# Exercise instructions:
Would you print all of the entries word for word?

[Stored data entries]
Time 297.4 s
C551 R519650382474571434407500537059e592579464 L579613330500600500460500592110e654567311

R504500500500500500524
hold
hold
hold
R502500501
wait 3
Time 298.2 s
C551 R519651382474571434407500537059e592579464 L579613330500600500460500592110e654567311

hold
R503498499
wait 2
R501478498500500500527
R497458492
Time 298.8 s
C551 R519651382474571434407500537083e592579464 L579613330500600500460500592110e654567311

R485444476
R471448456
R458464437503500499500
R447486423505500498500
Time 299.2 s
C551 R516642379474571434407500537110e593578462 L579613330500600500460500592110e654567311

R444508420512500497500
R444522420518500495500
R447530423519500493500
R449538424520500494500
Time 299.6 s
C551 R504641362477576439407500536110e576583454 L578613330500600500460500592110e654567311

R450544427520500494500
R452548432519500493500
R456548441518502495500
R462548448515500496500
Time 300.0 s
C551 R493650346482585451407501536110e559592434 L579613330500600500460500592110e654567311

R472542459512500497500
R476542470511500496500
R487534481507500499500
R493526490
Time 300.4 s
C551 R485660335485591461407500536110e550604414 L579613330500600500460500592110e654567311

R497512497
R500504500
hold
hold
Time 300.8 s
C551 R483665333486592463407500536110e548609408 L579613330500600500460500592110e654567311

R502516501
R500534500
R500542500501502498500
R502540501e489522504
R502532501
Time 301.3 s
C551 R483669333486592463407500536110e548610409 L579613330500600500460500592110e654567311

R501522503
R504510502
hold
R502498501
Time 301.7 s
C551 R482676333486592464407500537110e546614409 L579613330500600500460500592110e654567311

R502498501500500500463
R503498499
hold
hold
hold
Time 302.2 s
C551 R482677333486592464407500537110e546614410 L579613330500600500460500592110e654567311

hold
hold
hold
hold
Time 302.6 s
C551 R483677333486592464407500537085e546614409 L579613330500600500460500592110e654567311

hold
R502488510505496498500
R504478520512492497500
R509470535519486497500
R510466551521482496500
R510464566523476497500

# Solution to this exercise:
Time 297.4 s
C551 R519650382474571434407500537059e592579464 L579613330500600500460500592110e654567311

R504500500500500500524
hold
hold
hold
R502500501
wait 3
Time 298.2 s
C551 R519651382474571434407500537059e592579464 L579613330500600500460500592110e654567311

hold
R503498499
wait 2
R501478498500500500527
R497458492
Time 298.8 s
C551 R519651382474571434407500537083e592579464 L579613330500600500460500592110e654567311

R485444476
R471448456
R458464437503500499500
R447486423505500498500
Time 299.2 s
C551 R516642379474571434407500537110e593578462 L579613330500600500460500592110e654567311

R444508420512500497500
R444522420518500495500
R447530423519500493500
R449538424520500494500
Time 299.6 s
C551 R504641362477576439407500536110e576583454 L578613330500600500460500592110e654567311

R450544427520500494500
R452548432519500493500
R456548441518502495500
R462548448515500496500
Time 300.0 s
C551 R493650346482585451407501536110e559592434 L579613330500600500460500592110e654567311

R472542459512500497500
R476542470511500496500
R487534481507500499500
R493526490
Time 300.4 s
C551 R485660335485591461407500536110e550604414 L579613330500600500460500592110e654567311

R497512497
R500504500
hold
hold
Time 300.8 s
C551 R483665333486592463407500536110e548609408 L579613330500600500460500592110e654567311

R502516501
R500534500
R500542500501502498500
R502540501e489522504
R502532501
Time 301.3 s
C551 R483669333486592463407500536110e548610409 L579613330500600500460500592110e654567311

R501522503
R504510502
hold
R502498501
Time 301.7 s
C551 R482676333486592464407500537110e546614409 L579613330500600500460500592110e654567311

R502498501500500500463
R503498499
hold
hold
hold
Time 302.2 s
C551 R482677333486592464407500537110e546614410 L579613330500600500460500592110e654567311

hold
hold
hold
hold
Time 302.6 s
C551 R483677333486592464407500537085e546614409 L579613330500600500460500592110e654567311

hold
R502488510505496498500
R504478520512492497500
R509470535519486497500
R510466551521482496500
R510464566523476497500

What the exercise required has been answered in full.